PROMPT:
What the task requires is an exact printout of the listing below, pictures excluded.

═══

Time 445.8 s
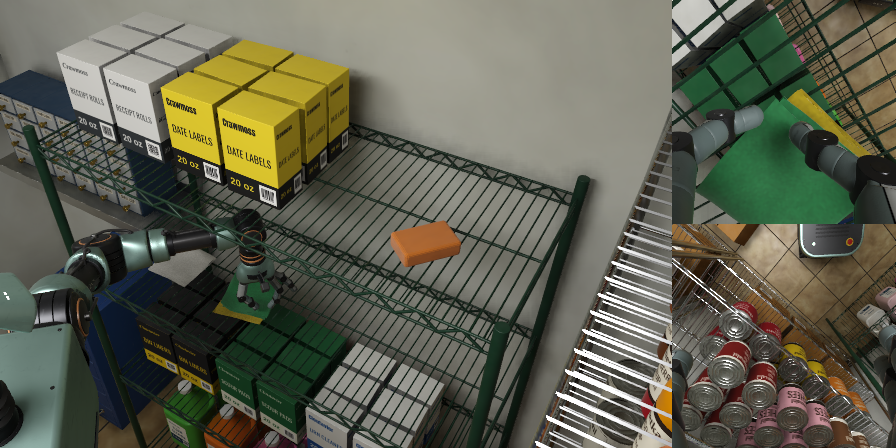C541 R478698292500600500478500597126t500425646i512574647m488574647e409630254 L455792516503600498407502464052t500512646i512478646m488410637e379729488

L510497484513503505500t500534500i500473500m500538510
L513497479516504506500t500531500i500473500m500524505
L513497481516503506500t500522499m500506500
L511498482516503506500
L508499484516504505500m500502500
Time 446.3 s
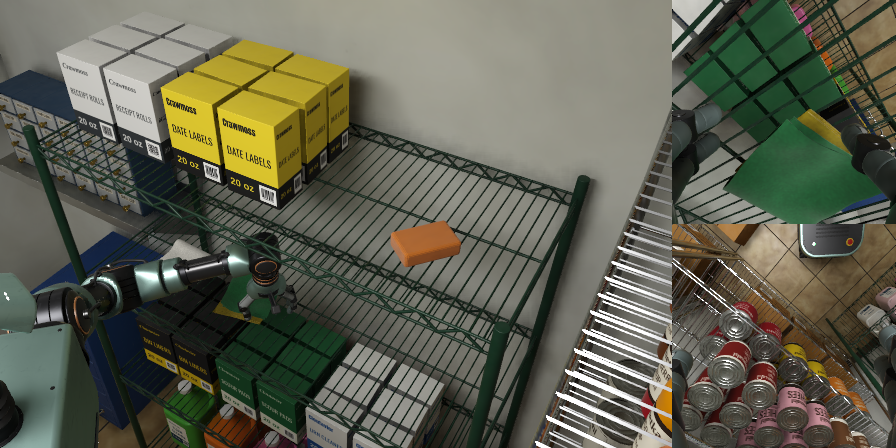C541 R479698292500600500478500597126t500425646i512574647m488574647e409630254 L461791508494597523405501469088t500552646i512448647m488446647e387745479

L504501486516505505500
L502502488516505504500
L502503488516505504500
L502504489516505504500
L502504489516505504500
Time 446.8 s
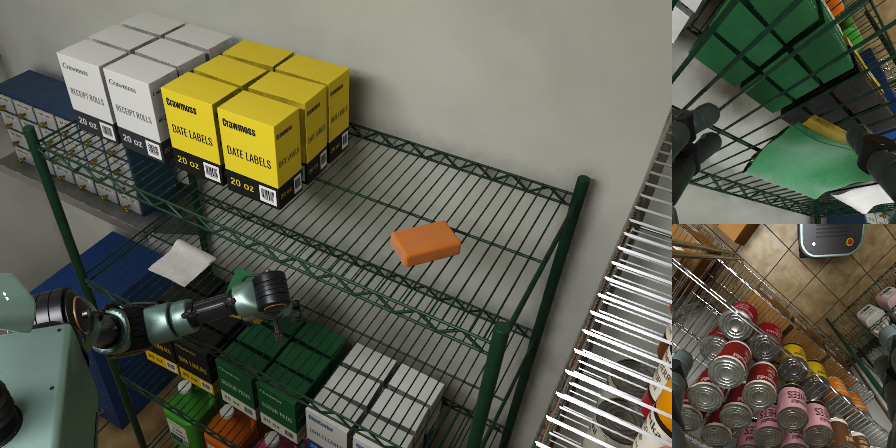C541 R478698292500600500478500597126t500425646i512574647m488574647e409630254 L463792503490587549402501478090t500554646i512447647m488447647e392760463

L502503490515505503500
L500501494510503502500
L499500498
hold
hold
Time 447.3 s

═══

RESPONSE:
Time 445.8 s
C541 R478698292500600500478500597126t500425646i512574647m488574647e409630254 L455792516503600498407502464052t500512646i512478646m488410637e379729488

L510497484513503505500t500534500i500473500m500538510
L513497479516504506500t500531500i500473500m500524505
L513497481516503506500t500522499m500506500
L511498482516503506500
L508499484516504505500m500502500
Time 446.3 s
C541 R479698292500600500478500597126t500425646i512574647m488574647e409630254 L461791508494597523405501469088t500552646i512448647m488446647e387745479

L504501486516505505500
L502502488516505504500
L502503488516505504500
L502504489516505504500
L502504489516505504500
Time 446.8 s
C541 R478698292500600500478500597126t500425646i512574647m488574647e409630254 L463792503490587549402501478090t500554646i512447647m488447647e392760463

L502503490515505503500
L500501494510503502500
L499500498
hold
hold
Time 447.3 s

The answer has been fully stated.